Netware 6.5 and memory

We've had NW6.5 in all of the cluster for a week now, and already we're getting a feel for our particular problems. One thing that rises above the rest is memory handling. It just plain is crankier than NW6.0 was. Novell knows this, and has published a frequently updated TID on the topic:

TID10091980 Memory Fragmentation Issue with NetWare 6.5

The old Netware hands among you may remember w-a-y back in the day when what's now called the Traditional Filesystem required a bunch of tweaking to make work. Well, we're back there again only for memory-handling this time.

To give you an idea as to what we're facing here are some numbers from our servers.

Stat
StuSrv1
StuSrv2
Total System Memory
2,147,062,784
2,147,062,784
NLM Memory
424,497,152
435,085,312
File System Cache (NSS)
1,715,937,280
369,316,840
Mounted Volumes
Stu1, Stu3, Class1
Stu2, Stupublic

Note the b-i-g difference in FIle System Cache. Stusrv1 has more mounted volumes, and they're bigger, but that does not account for the 4.6x increase in memory usage for the file-system cache. The actual difference in terms of mounted, used disk-space is closer to 2.5:1 rather than 4.6:1. Why is this happening? I don't know.

Our Cache Balance setting IS set to 85%. But the reason why some servers are actually taking that is not clear at this time. We never came close to that number with NW6.0. We're also running the latest, bleeding edge NSS modules thanks to the troubleshooting required to get NW6.5 into our cluster. Right now I'm setting things back to 60% and see what we get.

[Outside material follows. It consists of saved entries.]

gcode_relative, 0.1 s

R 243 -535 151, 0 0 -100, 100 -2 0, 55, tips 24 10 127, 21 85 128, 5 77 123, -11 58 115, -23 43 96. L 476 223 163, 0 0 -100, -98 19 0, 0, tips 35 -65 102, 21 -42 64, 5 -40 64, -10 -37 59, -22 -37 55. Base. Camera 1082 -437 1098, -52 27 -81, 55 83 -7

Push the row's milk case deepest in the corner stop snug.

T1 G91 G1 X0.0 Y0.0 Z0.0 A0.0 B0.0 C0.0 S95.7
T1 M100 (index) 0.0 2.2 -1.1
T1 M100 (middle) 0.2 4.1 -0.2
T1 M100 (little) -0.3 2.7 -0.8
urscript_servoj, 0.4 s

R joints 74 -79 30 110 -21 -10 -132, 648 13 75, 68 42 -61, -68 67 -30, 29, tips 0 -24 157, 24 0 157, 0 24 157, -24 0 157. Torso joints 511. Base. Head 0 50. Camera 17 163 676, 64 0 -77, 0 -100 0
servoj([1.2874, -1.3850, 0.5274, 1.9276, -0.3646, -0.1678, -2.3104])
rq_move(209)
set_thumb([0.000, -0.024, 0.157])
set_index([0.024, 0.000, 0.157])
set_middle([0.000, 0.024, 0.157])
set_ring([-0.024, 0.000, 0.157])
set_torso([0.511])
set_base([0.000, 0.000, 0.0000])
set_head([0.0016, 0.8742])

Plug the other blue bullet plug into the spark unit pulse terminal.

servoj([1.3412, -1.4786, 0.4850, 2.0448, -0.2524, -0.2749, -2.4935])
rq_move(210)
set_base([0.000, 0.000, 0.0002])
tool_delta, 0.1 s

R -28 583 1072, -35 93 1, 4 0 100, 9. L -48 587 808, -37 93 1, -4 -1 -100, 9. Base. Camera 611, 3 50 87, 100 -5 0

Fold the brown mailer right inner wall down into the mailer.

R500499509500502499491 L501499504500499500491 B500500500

All of our cluster nodes list "Fragmented Kernel Space" in the 10-25% of memory range. So far that hasn't been a true problem. The TID above lists ways to handle that, but our servers haven't been up as NW6.5 long enough to get a true feel for 'normal lode' yet. Plus, the reboots required for the settings to take effect still incur service outages on the cluster (an outage that lasts 15 seconds is still an outage) so it takes scheduling to get changes in.

Our NDS servers have also had memory-frag issues. I've heard rumors that this is more associated with eDir 8.7.3 than Netware 6.5, but it still remains. There are some DS settings you can use to try and reduce frag numbers.